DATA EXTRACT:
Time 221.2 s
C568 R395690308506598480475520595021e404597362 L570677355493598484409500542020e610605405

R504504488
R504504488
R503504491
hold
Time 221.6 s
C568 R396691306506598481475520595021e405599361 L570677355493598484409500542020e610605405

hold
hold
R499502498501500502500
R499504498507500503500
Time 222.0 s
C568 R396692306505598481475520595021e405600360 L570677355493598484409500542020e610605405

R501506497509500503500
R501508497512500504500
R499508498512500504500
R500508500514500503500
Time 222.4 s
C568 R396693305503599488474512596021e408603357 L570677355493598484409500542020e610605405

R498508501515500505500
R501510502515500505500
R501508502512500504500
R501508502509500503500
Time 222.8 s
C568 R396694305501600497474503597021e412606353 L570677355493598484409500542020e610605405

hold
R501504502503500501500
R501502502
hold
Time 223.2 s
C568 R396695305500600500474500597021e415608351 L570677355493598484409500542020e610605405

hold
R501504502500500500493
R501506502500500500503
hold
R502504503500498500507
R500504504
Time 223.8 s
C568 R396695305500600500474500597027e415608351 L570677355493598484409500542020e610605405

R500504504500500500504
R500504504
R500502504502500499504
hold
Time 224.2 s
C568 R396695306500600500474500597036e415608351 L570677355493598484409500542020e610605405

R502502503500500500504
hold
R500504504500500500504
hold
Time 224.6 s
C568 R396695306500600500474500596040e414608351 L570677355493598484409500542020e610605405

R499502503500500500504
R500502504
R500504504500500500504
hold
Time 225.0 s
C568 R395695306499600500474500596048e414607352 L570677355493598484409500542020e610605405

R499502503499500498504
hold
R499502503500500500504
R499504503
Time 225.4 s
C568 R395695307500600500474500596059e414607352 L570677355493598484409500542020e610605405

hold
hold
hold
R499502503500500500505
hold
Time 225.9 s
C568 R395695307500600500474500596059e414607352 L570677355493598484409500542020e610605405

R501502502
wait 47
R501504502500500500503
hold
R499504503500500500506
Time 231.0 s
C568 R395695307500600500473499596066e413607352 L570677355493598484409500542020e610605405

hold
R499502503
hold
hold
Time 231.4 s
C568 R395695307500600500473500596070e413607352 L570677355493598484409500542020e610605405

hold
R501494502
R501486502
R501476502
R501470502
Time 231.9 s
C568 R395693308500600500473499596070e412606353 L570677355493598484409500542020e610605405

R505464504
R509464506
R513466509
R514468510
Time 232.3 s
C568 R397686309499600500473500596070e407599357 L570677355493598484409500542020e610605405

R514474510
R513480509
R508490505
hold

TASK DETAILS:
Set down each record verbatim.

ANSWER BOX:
Time 221.2 s
C568 R395690308506598480475520595021e404597362 L570677355493598484409500542020e610605405

R504504488
R504504488
R503504491
hold
Time 221.6 s
C568 R396691306506598481475520595021e405599361 L570677355493598484409500542020e610605405

hold
hold
R499502498501500502500
R499504498507500503500
Time 222.0 s
C568 R396692306505598481475520595021e405600360 L570677355493598484409500542020e610605405

R501506497509500503500
R501508497512500504500
R499508498512500504500
R500508500514500503500
Time 222.4 s
C568 R396693305503599488474512596021e408603357 L570677355493598484409500542020e610605405

R498508501515500505500
R501510502515500505500
R501508502512500504500
R501508502509500503500
Time 222.8 s
C568 R396694305501600497474503597021e412606353 L570677355493598484409500542020e610605405

hold
R501504502503500501500
R501502502
hold
Time 223.2 s
C568 R396695305500600500474500597021e415608351 L570677355493598484409500542020e610605405

hold
R501504502500500500493
R501506502500500500503
hold
R502504503500498500507
R500504504
Time 223.8 s
C568 R396695305500600500474500597027e415608351 L570677355493598484409500542020e610605405

R500504504500500500504
R500504504
R500502504502500499504
hold
Time 224.2 s
C568 R396695306500600500474500597036e415608351 L570677355493598484409500542020e610605405

R502502503500500500504
hold
R500504504500500500504
hold
Time 224.6 s
C568 R396695306500600500474500596040e414608351 L570677355493598484409500542020e610605405

R499502503500500500504
R500502504
R500504504500500500504
hold
Time 225.0 s
C568 R395695306499600500474500596048e414607352 L570677355493598484409500542020e610605405

R499502503499500498504
hold
R499502503500500500504
R499504503
Time 225.4 s
C568 R395695307500600500474500596059e414607352 L570677355493598484409500542020e610605405

hold
hold
hold
R499502503500500500505
hold
Time 225.9 s
C568 R395695307500600500474500596059e414607352 L570677355493598484409500542020e610605405

R501502502
wait 47
R501504502500500500503
hold
R499504503500500500506
Time 231.0 s
C568 R395695307500600500473499596066e413607352 L570677355493598484409500542020e610605405

hold
R499502503
hold
hold
Time 231.4 s
C568 R395695307500600500473500596070e413607352 L570677355493598484409500542020e610605405

hold
R501494502
R501486502
R501476502
R501470502
Time 231.9 s
C568 R395693308500600500473499596070e412606353 L570677355493598484409500542020e610605405

R505464504
R509464506
R513466509
R514468510
Time 232.3 s
C568 R397686309499600500473500596070e407599357 L570677355493598484409500542020e610605405

R514474510
R513480509
R508490505
hold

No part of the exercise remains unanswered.